Si la présence de quelques étudiants en provenance de l’étranger est sans conséquences et comporte peu d’enjeux, leur afflux génère des stratégies protectionnistes, tels que des quotas. Compréhensibles du point de vue des responsables locaux, c’est-à-dire nationaux, régionaux ou communautaires, ces stratégies ne sont pas pour autant optimales. Elles peuvent conduire à une réduction de la mobilité intra-européenne et des bénéfices que l’on en attend. Ces réponses protectionnistes entravent aussi la constitution de pôles européens de l’enseignement supérieur, recrutant au-delà des frontières régionales et nationales. L'afflux d'étudiants étrangers chez nous suggère que l'ensemble Wallonie-Bruxelles dispose peut-être d’un avantage comparatif au niveau des industries de la connaissance, pouvant conduire à la création de nombreux emplois de qualité. Toute séduisante qu’elle soit, cette perspective reste totalement illusoire dans un système de quotas !
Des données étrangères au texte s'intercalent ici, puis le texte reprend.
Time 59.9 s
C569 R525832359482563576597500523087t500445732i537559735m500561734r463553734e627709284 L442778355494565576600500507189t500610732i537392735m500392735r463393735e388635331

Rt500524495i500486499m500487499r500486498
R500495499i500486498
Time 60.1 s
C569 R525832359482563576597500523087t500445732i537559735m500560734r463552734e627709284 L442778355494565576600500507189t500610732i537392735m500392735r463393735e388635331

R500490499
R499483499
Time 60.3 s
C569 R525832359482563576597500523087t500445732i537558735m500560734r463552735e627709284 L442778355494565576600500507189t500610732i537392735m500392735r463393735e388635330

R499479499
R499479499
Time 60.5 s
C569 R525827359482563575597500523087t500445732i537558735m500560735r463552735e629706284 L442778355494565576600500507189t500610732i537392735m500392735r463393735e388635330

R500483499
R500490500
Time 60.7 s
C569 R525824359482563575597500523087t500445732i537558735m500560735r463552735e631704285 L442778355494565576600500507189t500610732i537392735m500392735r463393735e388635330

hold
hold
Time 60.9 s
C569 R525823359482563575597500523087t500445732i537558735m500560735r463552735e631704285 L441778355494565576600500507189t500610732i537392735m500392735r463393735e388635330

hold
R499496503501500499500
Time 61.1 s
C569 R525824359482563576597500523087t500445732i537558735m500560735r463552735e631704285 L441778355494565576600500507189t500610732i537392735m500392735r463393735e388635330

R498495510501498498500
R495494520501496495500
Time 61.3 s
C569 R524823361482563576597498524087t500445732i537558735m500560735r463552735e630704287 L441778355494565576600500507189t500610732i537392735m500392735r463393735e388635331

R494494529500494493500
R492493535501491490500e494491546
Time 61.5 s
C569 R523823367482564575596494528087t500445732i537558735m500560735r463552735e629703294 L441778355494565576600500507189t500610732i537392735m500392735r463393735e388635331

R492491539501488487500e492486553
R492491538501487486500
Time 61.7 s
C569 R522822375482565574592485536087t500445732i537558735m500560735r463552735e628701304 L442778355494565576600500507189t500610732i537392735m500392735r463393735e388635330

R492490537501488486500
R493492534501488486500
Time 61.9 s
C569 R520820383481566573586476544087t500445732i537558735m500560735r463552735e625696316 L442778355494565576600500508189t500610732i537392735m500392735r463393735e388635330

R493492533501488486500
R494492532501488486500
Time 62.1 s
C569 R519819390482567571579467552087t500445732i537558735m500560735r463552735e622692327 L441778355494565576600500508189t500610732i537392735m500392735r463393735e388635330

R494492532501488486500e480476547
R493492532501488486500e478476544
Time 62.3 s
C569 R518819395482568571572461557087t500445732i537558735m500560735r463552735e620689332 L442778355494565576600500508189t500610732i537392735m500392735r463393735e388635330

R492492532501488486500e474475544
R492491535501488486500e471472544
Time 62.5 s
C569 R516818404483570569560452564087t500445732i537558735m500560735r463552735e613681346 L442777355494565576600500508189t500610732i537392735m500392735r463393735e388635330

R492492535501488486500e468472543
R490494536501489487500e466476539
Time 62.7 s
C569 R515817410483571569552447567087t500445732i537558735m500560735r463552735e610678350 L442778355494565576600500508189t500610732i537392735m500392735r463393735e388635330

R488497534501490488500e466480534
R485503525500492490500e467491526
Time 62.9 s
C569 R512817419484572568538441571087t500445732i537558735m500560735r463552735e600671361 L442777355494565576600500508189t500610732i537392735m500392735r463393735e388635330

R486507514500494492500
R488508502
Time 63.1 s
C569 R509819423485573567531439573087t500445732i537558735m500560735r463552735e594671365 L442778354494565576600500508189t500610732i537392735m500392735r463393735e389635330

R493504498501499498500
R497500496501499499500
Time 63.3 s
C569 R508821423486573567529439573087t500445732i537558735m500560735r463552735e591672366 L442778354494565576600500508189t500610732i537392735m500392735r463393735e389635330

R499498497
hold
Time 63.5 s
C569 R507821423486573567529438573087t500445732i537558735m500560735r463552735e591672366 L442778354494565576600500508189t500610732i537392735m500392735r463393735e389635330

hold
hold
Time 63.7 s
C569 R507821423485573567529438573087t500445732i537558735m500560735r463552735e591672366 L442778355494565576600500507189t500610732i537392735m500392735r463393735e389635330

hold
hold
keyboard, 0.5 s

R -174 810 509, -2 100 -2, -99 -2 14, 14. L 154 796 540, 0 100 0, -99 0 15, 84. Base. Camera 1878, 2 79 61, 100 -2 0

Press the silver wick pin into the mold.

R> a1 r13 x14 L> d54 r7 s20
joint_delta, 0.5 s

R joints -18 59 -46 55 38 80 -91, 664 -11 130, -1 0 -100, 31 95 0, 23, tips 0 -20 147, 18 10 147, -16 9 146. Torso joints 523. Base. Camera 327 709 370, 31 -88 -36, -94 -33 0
Des alternatives aux quotas, plus efficaces et plus équitables, existent cependant. Elles n’impliquent ni le recours à un financement par l’impôt européen ni à une augmentation de la contribution privée au coût des études. Plus simplement, il s’agit de réorienter les budgets publics actuellement consacrés à l’enseignement supérieur : plutôt que de financer les institutions d’enseignement supérieur situées sur leur territoire, les pouvoirs publics devraient financer les frais d’études de leurs ressortissants via des chèques-études. Ces chèques pourraient être utilisés dans toute institution d’enseignement reconnue par la Communauté française située ou non sur son territoire. En dehors de son territoire, il pourrait s’agir d’institutions reconnues par les juridictions partenaires ou bénéficiant de labels internationaux bien établis. L’apparition de droits d’inscription proportionnels au coût réel des études serait automatiquement compensée par la réception d’un chèque d’un montant équivalent, émis par les pouvoirs publics. De façon symétrique les étudiants français, grecs, luxembourgeois… viendraient se former chez nous, mais aux frais de leurs ressources. Ils paieraient un prix en lien avec le coût réel des études et bénéficieraient éventuellement d’un chèque de leur gouvernement qui, en même temps qu’il les financerait, en tout ou en partie, signalerait la qualité de ces études en Belgique francophone.